Faire de ses chambres d’hôtes une activité à part entière qui permette de générer des revenus et d’en vivre, c’est la question que se posent de plus en plus de porteurs de projet. Traditionnellement, la chambre d’hôtes, c’est une activité patrimoniale ou complémentaire. Cela permet de garder ou d’entretenir un beau bâtiment, cela permet à un des deux conjoints de se créer son activité pendant que l’autre garde son travail à l’extérieur et cela permet aussi à des agriculteurs d’avoir un complément de revenu.

Mais peut-on créer des chambres d’hôtes et en vivre ?

Je connais quelques loueurs qui vivent de leurs chambres d’hôtes, en revenu principal, donc sur le principe, c’est possible.
Maintenant, il faut raison garder. Si on veut générer des revenus suffisants pour vivre d’une activité, il faut se donner la peine d’appliquer les règles classiques de la création d’une entreprise pour se donner toutes les chances de réussir et cela vaut aussi pour la création de vos chambres d’hôtes. Il va falloir entre autres faire une étude de marché, mettre au point un budget, savoir comment on va communiquer et se faire connaître, quel sera son statut juridique, et ses options fiscales.

Pour dégager un revenu, il faut appliquer les règles de création d’un commerce

Ensuite, on va appliquer  les trois premières règles du commerce : l’emplacement, l’emplacement et l’emplacement.
Et oui, si  vous voulez vivre de vos chambres d’hôtes, il faudra plus que la pleine saison touristique. Il faudra que les chambres d’hôtes soient occupées toute l’année et tous les territoires ne le permettront pas.

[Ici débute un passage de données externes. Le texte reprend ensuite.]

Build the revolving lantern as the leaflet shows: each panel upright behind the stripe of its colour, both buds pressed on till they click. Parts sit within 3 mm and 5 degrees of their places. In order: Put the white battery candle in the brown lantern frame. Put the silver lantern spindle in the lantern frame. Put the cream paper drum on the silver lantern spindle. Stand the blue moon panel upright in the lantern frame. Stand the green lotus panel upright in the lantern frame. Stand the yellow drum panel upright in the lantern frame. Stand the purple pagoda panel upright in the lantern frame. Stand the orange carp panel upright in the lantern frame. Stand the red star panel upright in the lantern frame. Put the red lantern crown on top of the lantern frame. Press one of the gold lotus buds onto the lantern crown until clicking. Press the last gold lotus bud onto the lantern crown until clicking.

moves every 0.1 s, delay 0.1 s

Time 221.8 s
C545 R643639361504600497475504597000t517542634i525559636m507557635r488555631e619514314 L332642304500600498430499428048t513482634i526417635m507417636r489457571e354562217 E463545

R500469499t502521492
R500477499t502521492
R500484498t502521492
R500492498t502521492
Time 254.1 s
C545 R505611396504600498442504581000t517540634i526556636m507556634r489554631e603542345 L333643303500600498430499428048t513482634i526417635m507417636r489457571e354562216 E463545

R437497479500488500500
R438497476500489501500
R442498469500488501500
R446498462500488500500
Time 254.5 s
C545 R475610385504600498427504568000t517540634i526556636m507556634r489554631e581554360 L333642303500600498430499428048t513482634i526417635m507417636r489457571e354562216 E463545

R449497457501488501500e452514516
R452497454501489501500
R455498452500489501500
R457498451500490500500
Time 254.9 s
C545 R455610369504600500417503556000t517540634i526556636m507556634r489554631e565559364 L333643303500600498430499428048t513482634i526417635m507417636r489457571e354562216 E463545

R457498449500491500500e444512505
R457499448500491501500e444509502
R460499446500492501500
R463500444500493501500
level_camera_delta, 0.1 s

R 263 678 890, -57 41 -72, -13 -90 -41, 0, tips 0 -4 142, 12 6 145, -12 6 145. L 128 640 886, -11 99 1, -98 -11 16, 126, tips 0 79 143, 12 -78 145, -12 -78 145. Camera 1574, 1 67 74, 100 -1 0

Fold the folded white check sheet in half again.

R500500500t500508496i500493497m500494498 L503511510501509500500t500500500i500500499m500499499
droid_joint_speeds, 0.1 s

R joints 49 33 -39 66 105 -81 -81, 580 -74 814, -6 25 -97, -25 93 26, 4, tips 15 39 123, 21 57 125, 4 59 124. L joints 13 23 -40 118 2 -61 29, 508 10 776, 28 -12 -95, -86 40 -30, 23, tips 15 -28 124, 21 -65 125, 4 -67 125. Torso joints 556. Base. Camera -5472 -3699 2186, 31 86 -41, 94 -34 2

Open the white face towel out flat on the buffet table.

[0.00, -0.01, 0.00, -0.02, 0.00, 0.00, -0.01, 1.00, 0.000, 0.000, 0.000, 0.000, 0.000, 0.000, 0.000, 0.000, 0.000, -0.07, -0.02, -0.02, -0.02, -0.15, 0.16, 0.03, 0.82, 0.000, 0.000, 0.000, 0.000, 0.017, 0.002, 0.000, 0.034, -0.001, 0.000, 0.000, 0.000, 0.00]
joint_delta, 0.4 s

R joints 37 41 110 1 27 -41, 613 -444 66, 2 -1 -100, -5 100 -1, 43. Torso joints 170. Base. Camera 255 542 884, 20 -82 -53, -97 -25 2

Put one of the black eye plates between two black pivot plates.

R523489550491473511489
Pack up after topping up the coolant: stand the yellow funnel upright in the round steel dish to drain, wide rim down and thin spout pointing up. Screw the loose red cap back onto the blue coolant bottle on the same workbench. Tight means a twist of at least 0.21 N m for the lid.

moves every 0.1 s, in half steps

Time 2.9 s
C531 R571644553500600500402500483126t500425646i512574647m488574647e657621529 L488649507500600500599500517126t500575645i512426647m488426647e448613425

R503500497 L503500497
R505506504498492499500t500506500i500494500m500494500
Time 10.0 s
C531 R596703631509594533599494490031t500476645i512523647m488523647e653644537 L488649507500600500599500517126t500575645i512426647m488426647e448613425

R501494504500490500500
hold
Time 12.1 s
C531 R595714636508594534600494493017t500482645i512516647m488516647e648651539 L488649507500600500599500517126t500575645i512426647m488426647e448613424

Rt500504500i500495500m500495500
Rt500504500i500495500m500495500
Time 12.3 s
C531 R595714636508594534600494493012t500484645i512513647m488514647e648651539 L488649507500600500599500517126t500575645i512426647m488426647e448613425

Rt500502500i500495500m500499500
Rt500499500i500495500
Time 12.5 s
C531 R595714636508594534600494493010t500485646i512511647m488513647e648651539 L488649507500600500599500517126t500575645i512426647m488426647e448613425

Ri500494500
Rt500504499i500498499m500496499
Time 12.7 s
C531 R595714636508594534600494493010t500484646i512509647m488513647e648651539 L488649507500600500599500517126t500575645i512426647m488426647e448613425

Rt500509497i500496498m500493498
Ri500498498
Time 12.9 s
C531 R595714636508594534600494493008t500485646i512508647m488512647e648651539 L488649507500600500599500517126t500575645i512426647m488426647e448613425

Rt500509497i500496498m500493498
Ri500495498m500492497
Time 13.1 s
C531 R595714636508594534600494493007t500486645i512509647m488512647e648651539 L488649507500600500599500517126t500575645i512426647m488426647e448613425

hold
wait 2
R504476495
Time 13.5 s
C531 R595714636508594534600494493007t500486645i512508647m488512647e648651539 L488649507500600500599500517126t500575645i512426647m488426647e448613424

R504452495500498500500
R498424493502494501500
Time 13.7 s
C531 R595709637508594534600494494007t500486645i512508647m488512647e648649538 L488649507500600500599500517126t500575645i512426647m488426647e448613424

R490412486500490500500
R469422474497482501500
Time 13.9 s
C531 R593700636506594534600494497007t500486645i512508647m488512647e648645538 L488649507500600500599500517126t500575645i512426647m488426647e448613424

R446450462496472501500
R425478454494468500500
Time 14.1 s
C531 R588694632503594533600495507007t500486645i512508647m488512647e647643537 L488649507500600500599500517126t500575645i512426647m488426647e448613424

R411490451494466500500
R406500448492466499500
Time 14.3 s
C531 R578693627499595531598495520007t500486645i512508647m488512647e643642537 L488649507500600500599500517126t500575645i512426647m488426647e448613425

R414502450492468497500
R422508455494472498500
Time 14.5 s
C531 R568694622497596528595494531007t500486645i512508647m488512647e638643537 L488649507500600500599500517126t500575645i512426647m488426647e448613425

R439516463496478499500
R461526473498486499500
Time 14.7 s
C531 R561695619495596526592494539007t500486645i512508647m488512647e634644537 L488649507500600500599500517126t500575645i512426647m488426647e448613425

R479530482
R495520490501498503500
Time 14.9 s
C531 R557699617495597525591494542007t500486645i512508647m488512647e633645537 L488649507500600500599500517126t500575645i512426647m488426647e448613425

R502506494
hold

Une belle maison ne suffit pas, l’endroit où elle est située est primordial, et quelques kilomètres font la différence. L’étude de marché permettra de regarder comment travaillent les autres hébergements touristiques marchands et le taux d’occupation moyen espéré.

L’achat de la maison en elle-même peut aussi être un piège. Son poids financier, à l’achat avec remboursement du prêt ou en coût d’entretien peuvent plomber un budget. Si ouvrir l’hiver coûte plus cher que les chambres d’hôtes ne rapportent, cela risque d’être très rapidement la fin de l’histoire.

Enfin, il faudra peut-être redimensionner le projet, avec un gîte supplémentaire, une roulotte, une cabane dans les arbres  ou une yourte, la mise en place d’activités complémentaires comme des cours de cuisine, du bien-être, une épicerie de village… Il y a plein d’idées possibles.

Le nerf de la guerre en toute chose, c’est aussi la communication. Avoir les plus belles chambres d’hôtes si elles ne sont pas visibles, ne permettra pas de les remplir.

Dernier point pas politiquement correct en ces temps de manifestation !
Si l’aventure vous tente, soyez conscients que vous quittez le monde des trente-cinq heures pour rejoindre ceux qui les font deux fois par semaine, que vous oubliez les vacances pour vous consacrer à celles des autres, que vous passez dans le monde invisible de ceux qui travaillent beaucoup et plus encore, et avec le sourire parce que en plus vous avez choisi une activité d’accueil en chambres d’hôtes, qui repose sur votre envie de faire plaisir – même quand vous n’avez pas assez dormi.